Recommendations for visual predictive checks in Bayesian workflow
Online preprint | Code | Preprint (arXiv)
A key step in the Bayesian workflow for model building is the graphical assessment of model predictions. The goal of these assessments is to identify whether the model is a reasonable representation of the domain knowledge and observed data. Many commonly used visual predictive checks can be misleading if their implicit assumptions are not met, and there is a need for more guidance for selecting, interpreting, and diagnosing appropriate visualizations.
\(\quad\) We offer recommendations and diagnostic tools to mitigate ad-hoc decision-making in visual predictive checks. These contributions aim to improve the robustness and interpretability of Bayesian model criticism practices.
Posterior SBC: simulation-based calibration checking conditional on data
Simulation-based calibration checking (SBC) is the process of testing whether an inference algorithm and model implementation works for data generated with parameter values plausible under the chosen priors. This approach is natural and desirable for testing if the inference works for a wide range of plausible datasets.

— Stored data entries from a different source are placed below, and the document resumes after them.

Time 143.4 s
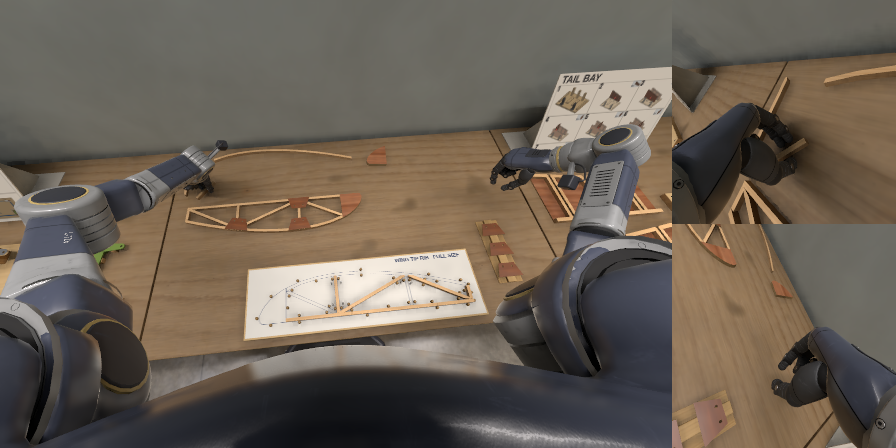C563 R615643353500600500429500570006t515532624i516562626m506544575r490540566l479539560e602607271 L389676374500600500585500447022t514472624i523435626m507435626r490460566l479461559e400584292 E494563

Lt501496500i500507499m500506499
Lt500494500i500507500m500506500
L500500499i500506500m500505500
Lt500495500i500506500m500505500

\(\quad\) However, after observing data, we are interested in knowing if the inference works for that particular dataset. In this paper, we propose posterior SBC a version of SBC that can used to validate the inference conditionally on observed data.

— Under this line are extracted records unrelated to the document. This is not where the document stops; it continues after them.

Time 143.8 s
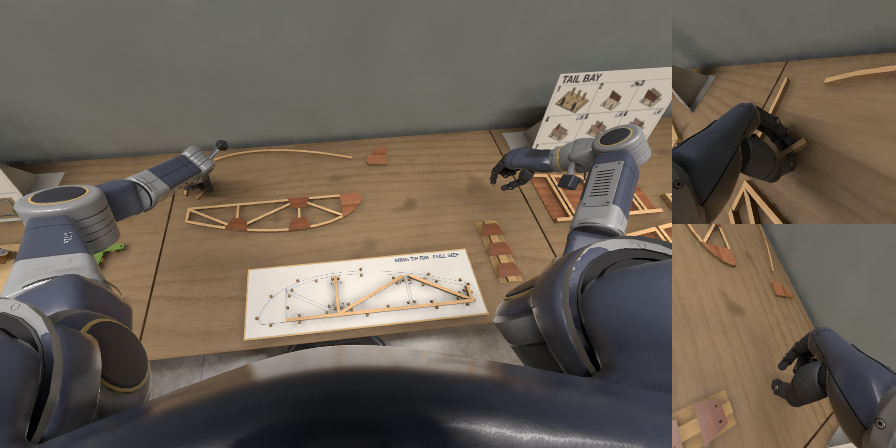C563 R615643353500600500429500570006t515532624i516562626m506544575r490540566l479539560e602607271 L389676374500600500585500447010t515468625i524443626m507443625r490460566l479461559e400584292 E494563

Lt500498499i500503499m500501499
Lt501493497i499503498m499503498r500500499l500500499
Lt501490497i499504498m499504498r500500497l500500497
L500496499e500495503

\(\quad\) We illustrate the utility of posterior SBC in three case studies: (1) A simple multilevel model; (2) a model that is governed by differential equations; and (3) a joint integrative neuroscience model which is approximated via amortized Bayesian inference with neural networks.
Graphical test for discrete uniformity and its applications in goodness-of-fit evaluation and multiple sample comparison
Paper (Statistics and Computing) | Code
Assessing the goodness-of-fit to a given distribution is important in computational statistics. Using the probability integral transformation (PIT), we answer this question through uniformity testing.

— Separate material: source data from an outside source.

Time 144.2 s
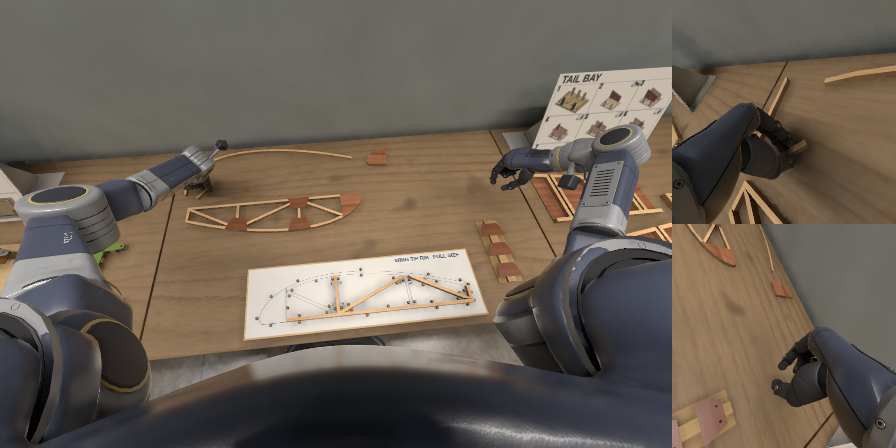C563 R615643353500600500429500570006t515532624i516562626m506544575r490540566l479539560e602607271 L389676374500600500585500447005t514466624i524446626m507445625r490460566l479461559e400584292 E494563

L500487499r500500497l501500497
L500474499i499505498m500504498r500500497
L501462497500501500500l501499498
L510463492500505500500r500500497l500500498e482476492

- We present new simulation- and optimization-based methods for obtaining simultaneous confidence bands for the whole empirical cumulative distribution function (ECDF) of the PIT values under the assumption of uniformity.
- We further extend the methods to determine simultaneous confidence bands for testing whether multiple samples come from the same underlying distribution.
These methods can also be applied when the reference distribution is represented by a finite sample, which is useful, for example, for simulation-based calibration (SBC). The multiple sample comparison test is useful, for example, as a complementary diagnostic in multi-chain Markov chain Monte Carlo convergence diagnostics.